Reputation: 8733
How many list elements are sent to each worker process when calling parLapply()? For example, let's say we have a list of 6 elements and 2 workers on a snow SOCK cluster. Does parLapply() sends two list elements to each worker in one send call, or does it send one element per send?
I want to minimize my cluster communication overhead (I have many list elements that can be processed relatively quickly by each CPU) and from what I see on the htop CPU meters it looks like snow it's sending one list element at the time. Is it possible to set the number of list elements dispatched in one send call?
Upvotes: 2
Views: 307
Reputation: 19677
The parLapply
function splits the input into one chunk per worker.
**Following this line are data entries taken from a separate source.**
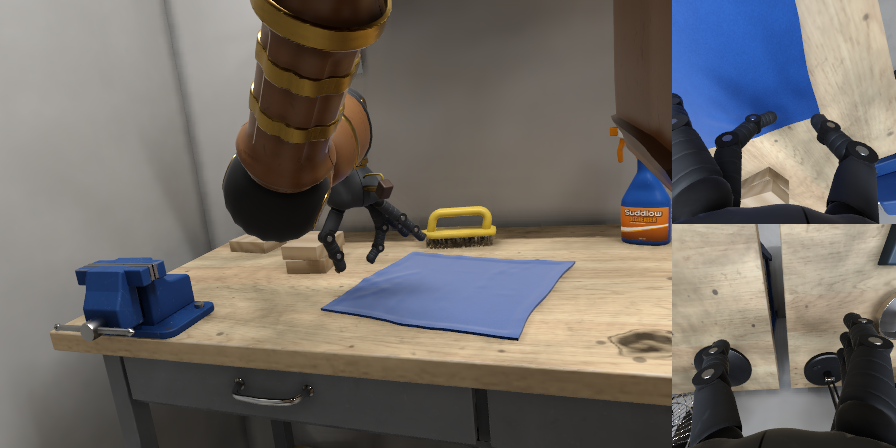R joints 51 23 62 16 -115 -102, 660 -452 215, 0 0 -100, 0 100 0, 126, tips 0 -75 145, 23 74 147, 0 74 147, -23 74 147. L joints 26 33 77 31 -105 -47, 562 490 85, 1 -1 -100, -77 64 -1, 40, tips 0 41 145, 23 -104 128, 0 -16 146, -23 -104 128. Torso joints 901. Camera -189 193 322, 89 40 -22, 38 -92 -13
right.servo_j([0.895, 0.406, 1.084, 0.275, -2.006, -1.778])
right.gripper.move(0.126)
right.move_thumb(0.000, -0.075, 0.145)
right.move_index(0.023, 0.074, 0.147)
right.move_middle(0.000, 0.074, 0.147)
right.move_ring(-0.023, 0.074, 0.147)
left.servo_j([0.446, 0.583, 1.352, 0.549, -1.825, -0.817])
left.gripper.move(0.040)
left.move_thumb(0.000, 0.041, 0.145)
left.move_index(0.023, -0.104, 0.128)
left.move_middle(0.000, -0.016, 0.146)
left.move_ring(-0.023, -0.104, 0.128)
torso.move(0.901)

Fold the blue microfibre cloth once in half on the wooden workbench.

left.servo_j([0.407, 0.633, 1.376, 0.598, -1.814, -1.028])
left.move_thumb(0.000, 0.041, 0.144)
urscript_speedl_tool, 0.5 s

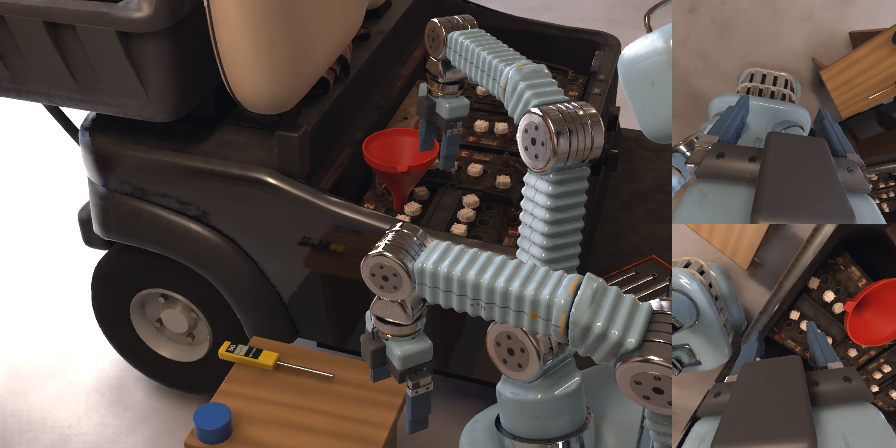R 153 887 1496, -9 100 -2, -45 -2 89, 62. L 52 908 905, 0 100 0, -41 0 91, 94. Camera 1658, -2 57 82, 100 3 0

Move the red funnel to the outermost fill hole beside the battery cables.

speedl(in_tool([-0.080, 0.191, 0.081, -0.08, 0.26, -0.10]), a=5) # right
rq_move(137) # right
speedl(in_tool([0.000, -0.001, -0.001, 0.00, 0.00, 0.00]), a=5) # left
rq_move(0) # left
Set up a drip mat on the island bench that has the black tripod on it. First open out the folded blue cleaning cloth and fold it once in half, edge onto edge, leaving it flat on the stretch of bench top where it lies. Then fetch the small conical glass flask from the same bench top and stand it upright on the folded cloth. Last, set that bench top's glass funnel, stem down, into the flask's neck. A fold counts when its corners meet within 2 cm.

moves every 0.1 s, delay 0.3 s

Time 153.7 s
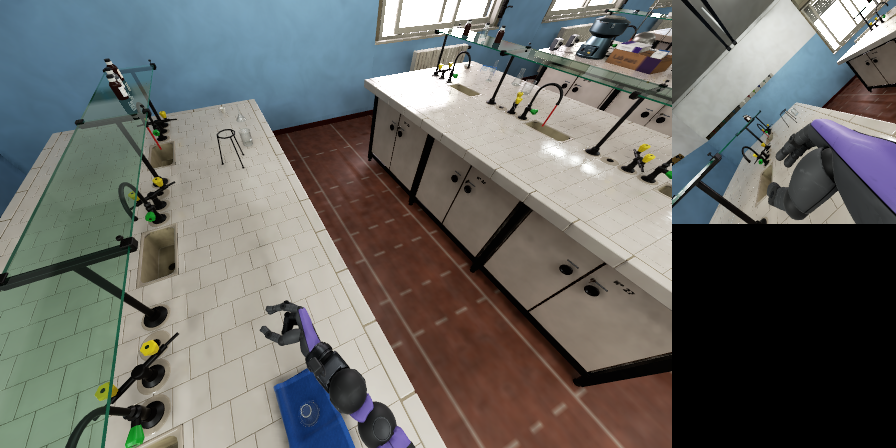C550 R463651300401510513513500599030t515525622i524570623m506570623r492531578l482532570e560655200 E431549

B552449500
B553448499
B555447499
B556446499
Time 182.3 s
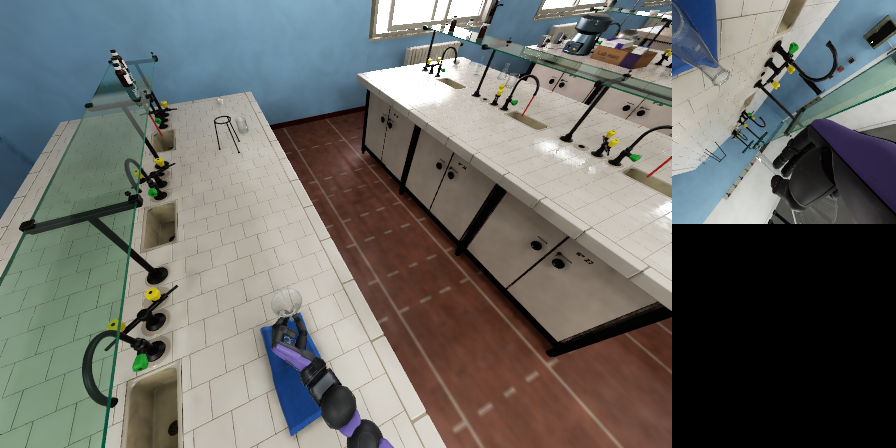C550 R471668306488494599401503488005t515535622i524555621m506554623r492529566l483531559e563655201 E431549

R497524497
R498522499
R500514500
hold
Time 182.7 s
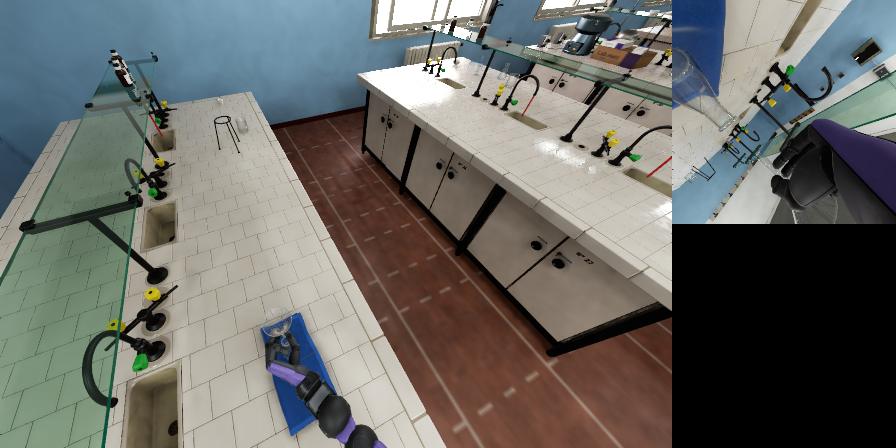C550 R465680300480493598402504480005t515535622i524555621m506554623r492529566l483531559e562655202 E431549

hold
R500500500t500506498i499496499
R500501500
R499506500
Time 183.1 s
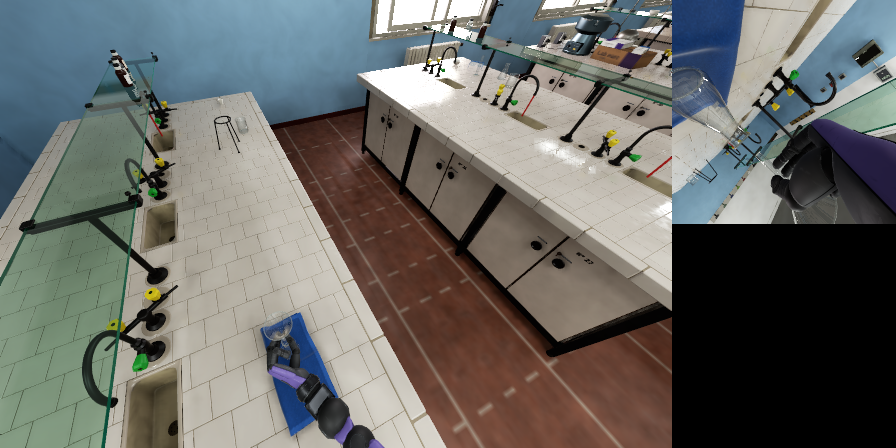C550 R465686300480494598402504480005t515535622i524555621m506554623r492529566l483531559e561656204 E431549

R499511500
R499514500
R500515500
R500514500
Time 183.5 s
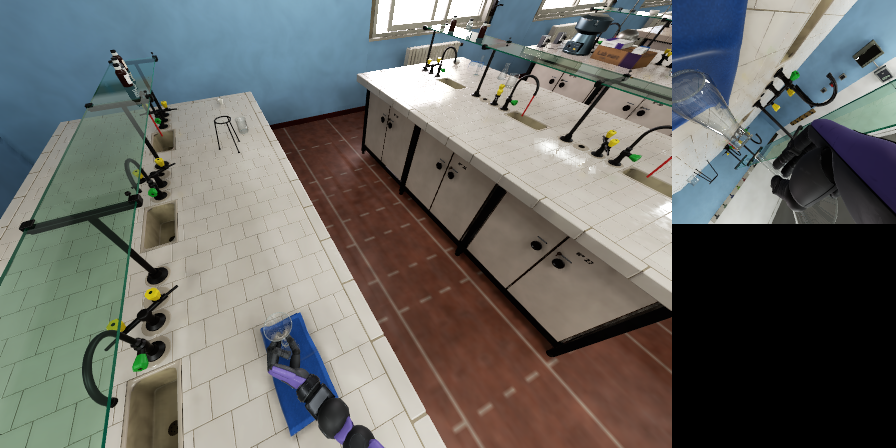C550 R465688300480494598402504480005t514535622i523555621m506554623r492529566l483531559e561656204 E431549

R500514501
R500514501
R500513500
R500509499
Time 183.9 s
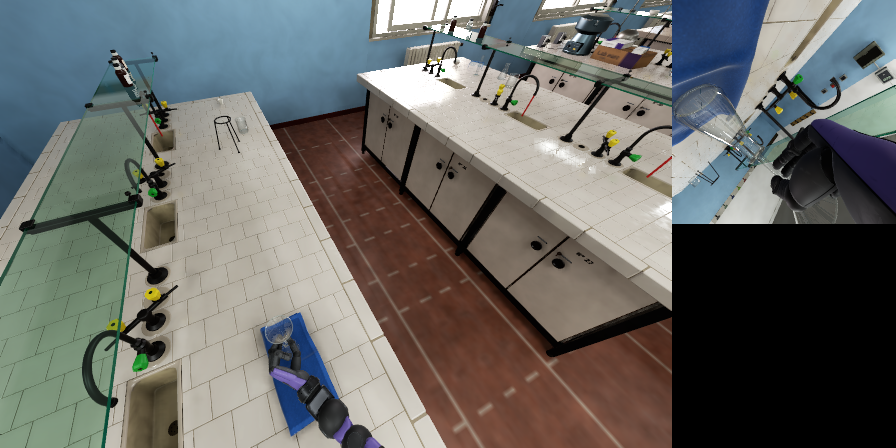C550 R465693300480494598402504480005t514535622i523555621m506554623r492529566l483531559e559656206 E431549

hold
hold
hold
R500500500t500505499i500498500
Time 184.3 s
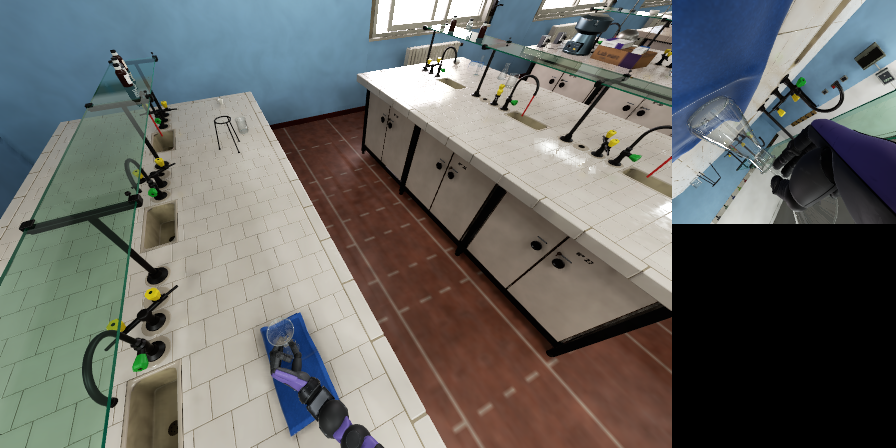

It does that with the splitList
function, as seen in the implentation of parLapply
:
function (cl = NULL, X, fun, ...)
do.call(c, clusterApply(cl, x = splitList(X, length(cl)), fun = lapply,
fun, ...), quote = TRUE)
So with a list of 6 elements and 2 workers, it will send 3 elements to each worker with a single "send" operation per worker. This is similar to the behavior of mclapply
with mc.preschedule
set to TRUE
(the default value).
So it seems that parLapply
is already performing the optimization that you want.
It's interesting to note that by simply changing lapply
to mclapply
in the definition of parLapply
, you can create a hybrid parallel programming function that might work quite well with nodes that have many cores.
Upvotes: 5